Once Upon a Farm’s Wall Street debut has turned a celebrity-backed kids’ snack brand into one of the most closely watched new consumer stocks of the year. After pricing its initial public offering at a level that valued the business in the hundreds of millions of dollars, trading on the New York Stock Exchange quickly pushed its market capitalization toward $845 million. The surge caps a decade-long build from a niche organic baby food idea into a national player in refrigerated children’s nutrition.
The listing also crystallizes the financial stakes for actor Jennifer Garner and the founding team, while testing investor appetite for mission-driven consumer brands in a choppy IPO market. With rapid revenue growth, persistent losses and a premium valuation, Once Upon a Farm now has to prove it can scale like a packaged-food incumbent without losing the authenticity that made it stand out in the first place.
From kitchen concept to NYSE ticker
The company’s story starts well before the trading floor.

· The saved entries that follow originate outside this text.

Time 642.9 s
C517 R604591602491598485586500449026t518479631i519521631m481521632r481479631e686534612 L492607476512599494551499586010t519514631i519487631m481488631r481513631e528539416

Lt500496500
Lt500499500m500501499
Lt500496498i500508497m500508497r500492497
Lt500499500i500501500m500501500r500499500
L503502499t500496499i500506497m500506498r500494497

Once Upon a Farm was created in 2015 by founders Cassandra Curtis and, who saw white space for fresher, organic options in children’s food. Two years later, Garner and John Foraker, identified in filings as a former CEO in the natural foods sector, joined the business, giving it both star power and seasoned leadership. That combination helped Once Upon a Farm, often shortened in filings to Once Upon, move quickly from startup shelves into mainstream retail.
As the brand expanded, it leaned into a public-benefit structure and a refrigerated supply chain that set it apart from shelf-stable competitors. Corporate materials describe Once Upon a Farm, PBC as an American public benefit corporation that manufactures and distributes organic children’s nutrition products under the ticker OFRM. Distribution now spans major chains such as Target and Whole Foods, a footprint that would have been hard to imagine when Curtis and Raz were first pitching cold-pressed baby food from a much smaller base.

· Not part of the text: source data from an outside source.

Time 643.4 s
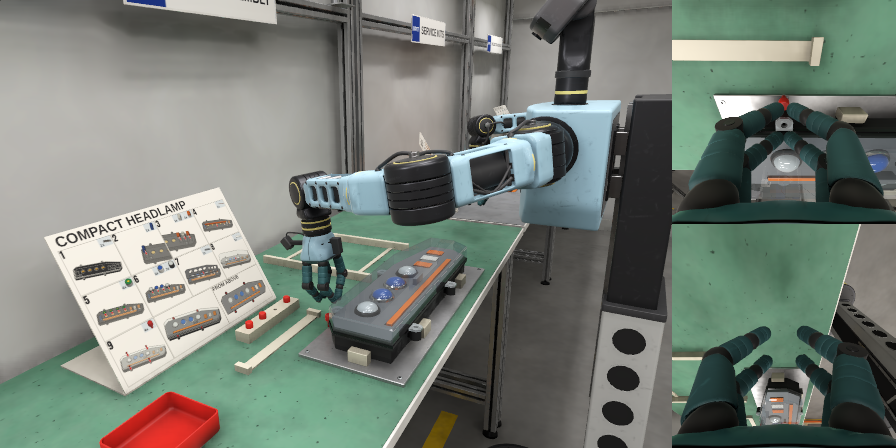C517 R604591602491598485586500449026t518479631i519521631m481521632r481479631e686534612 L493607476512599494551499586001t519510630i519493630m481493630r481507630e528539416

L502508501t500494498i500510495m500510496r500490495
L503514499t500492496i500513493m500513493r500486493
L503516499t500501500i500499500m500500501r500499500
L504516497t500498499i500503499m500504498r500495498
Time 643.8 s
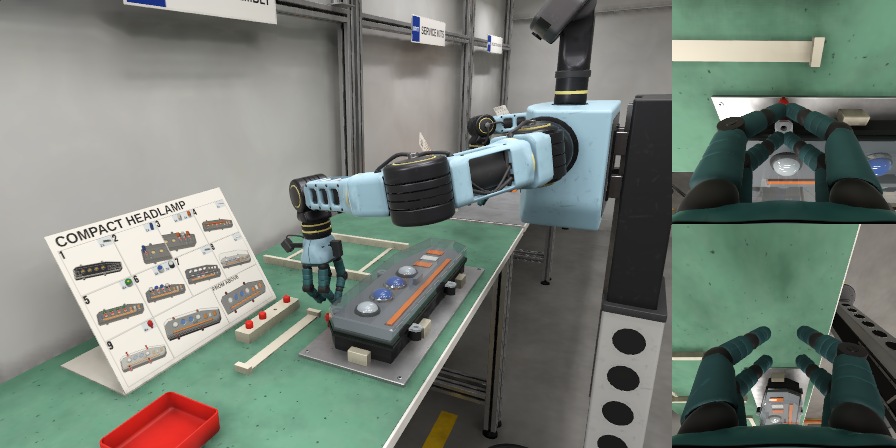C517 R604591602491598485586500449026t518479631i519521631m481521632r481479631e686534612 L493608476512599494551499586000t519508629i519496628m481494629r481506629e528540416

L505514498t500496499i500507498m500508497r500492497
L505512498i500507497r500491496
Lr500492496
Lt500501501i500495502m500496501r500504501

Inside the $197.9 million IPO and first-day pop
Investor interest in that growth story translated into a robust offering. Once Upon a Farm PBC and its investors raised $197.9 million in the IPO, a figure that is also cited in social posts describing the deal as $197.9 m. The offering priced at a level that initially valued the company at about $724 million, according to market coverage that pegged the deal size at roughly $197.9 million. That starting point already placed Once Upon a Farm among the more richly valued recent consumer listings relative to its current sales.
Trading on the NYSE quickly pushed that valuation higher. Reports from the floor described shares of Once Upon a Farm, identified by the ticker OFRM, jumping about 17 percent in their debut session, lifting the company’s market capitalization from roughly $724 million toward nearly $845 million. One account noted the stock closing at $21.05, up 17 percent from the offer price, a move that underscores how hungry investors remain for growth stories in branded food even as many tech IPOs struggle.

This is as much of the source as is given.